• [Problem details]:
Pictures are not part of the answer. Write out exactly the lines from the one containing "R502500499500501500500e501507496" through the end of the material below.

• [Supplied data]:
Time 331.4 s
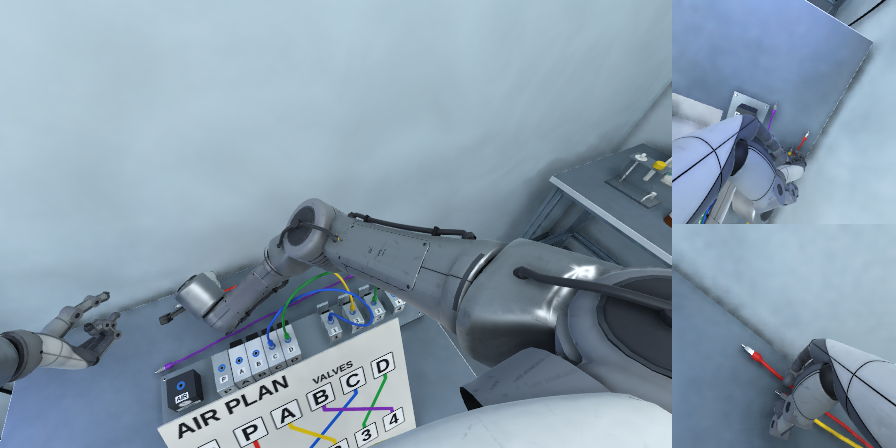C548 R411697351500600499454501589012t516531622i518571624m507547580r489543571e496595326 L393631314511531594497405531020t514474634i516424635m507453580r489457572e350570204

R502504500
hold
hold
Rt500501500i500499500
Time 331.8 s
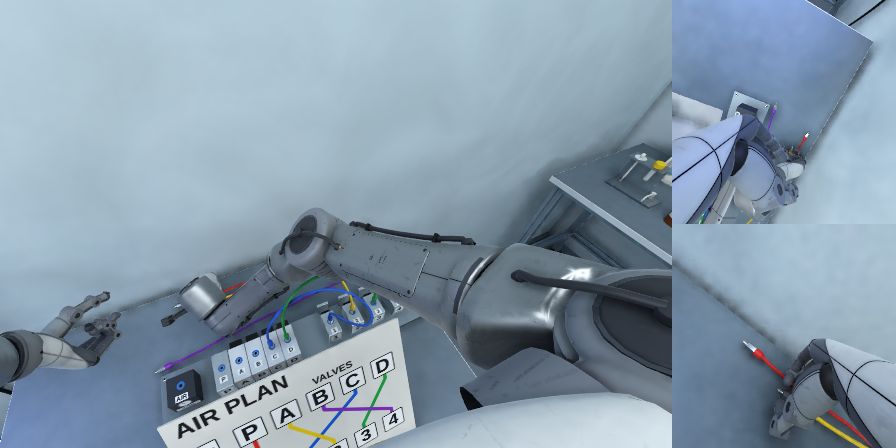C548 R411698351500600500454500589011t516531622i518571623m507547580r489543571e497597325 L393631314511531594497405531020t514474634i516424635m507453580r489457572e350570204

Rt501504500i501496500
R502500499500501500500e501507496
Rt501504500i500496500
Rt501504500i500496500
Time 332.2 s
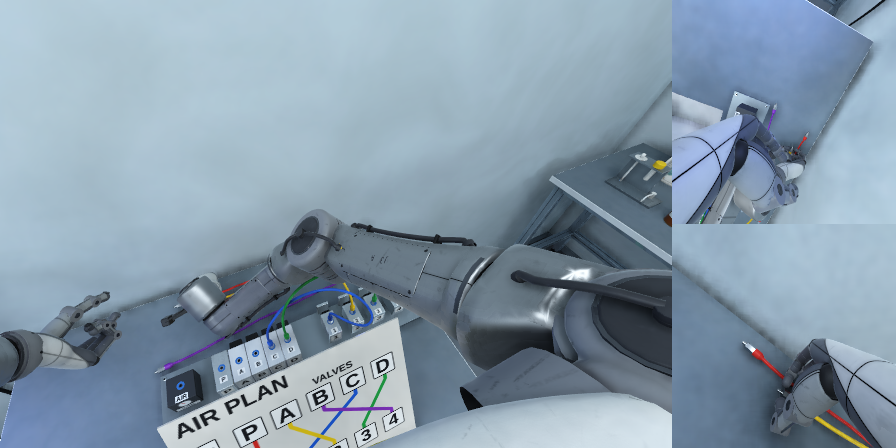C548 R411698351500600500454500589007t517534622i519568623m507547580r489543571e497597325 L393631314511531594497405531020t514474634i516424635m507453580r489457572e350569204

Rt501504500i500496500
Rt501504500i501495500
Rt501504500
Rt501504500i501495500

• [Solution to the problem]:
R502500499500501500500e501507496
Rt501504500i500496500
Rt501504500i500496500
Time 332.2 s
C548 R411698351500600500454500589007t517534622i519568623m507547580r489543571e497597325 L393631314511531594497405531020t514474634i516424635m507453580r489457572e350569204

Rt501504500i500496500
Rt501504500i501495500
Rt501504500
Rt501504500i501495500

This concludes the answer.